Initially, Jim Sheridan's follow-up to last year's surprise wonder My Left Foot looks deceptively and alarmingly like old Hollywood's notion of Oirish whimsy. British thespians - notably John Hurt with blackened teeth as the village idiot - antic about an emerald countryside being madly colourful and tuck into some toothsome stews in quaint cottages; villagers, tinkers and a red-haired temptress brawl outside the pub while the naive, ineffectual priest wrings his hands and rolls his eyes to heaven. Inexorably, however, The Field builds into a mesmerising tragedy of appalling dimensions and remarkable power.
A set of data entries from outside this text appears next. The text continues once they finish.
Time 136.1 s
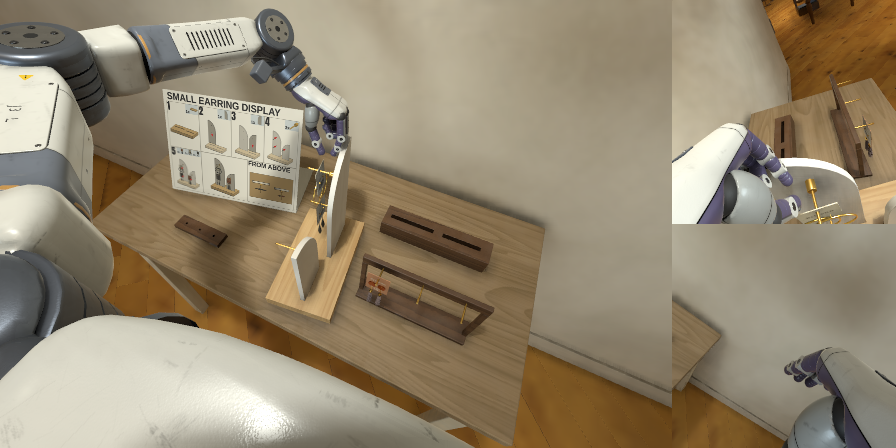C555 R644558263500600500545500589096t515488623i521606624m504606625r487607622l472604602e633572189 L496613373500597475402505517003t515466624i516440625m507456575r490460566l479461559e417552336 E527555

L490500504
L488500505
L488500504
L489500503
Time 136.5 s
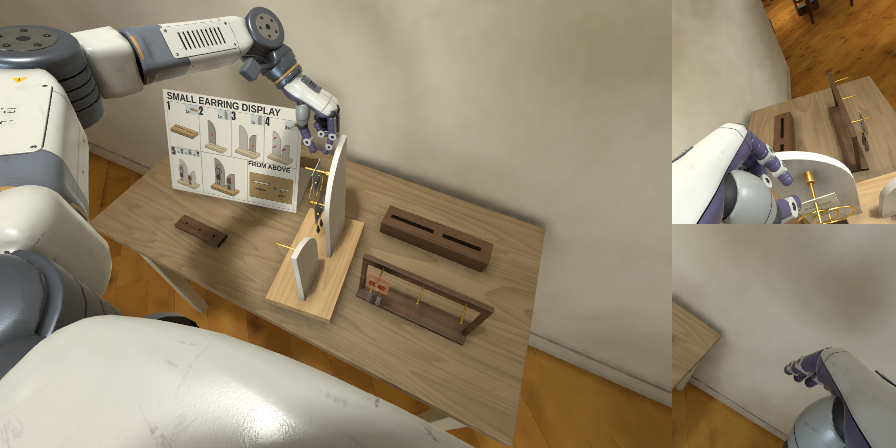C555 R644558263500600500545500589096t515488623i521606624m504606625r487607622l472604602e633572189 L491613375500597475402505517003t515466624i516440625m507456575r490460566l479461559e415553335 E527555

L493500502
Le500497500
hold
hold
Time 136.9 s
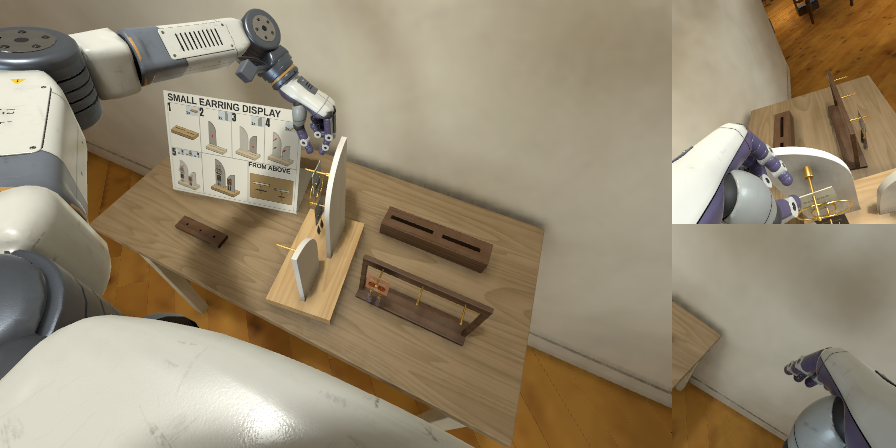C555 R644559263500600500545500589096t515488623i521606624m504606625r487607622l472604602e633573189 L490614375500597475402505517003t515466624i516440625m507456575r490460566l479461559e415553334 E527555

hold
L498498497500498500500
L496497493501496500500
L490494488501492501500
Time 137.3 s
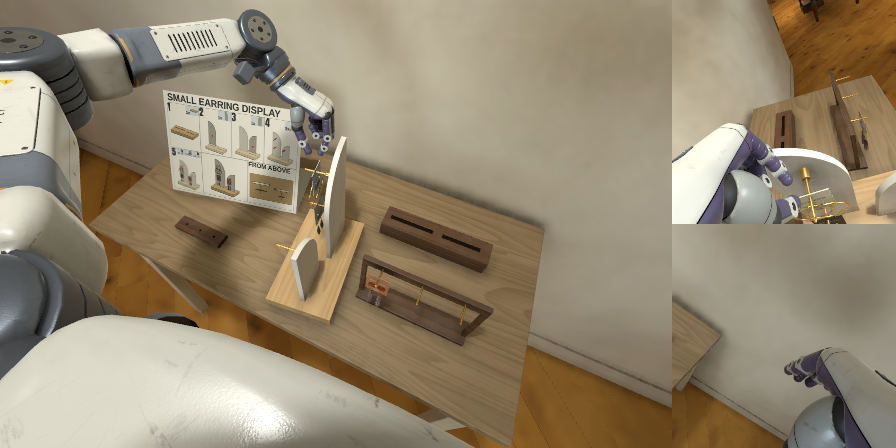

Richard Harris - who'd have thought he had it left in him? - turns in an astonishing performance, restrained, frightening and affecting to the core as Bull McCabe, a farmer whose obsession with ownership of a disputed piece of land leads to bloodshed and most awful retribution. This is an Irish King Lear, with old wrongs, secrets and griefs gradually revealed, longings, jealousies and greeds passed down from one generation to the next. Sheridan's screenplay (from the play by John B. Keane) touches Irish history, blood, sweat and class and inspires fine work from everyone onscreen, including Tom Berenger as the rich Irish-American intruder "looking for his roots", Brenda Fricker as the wife McCabe hasn't touched or spoken to in 18 years, and Frances Tomelty as the Anglo-Irish widow who owns the three acres McCabe would have.

Beautifully made, the 30s period dressing, photography and Elmer Bernstein score mark this as a thoroughly distinguished production, in every way as gripping and compulsive as that other great drama of the land, Jean De Florette. High praise indeed.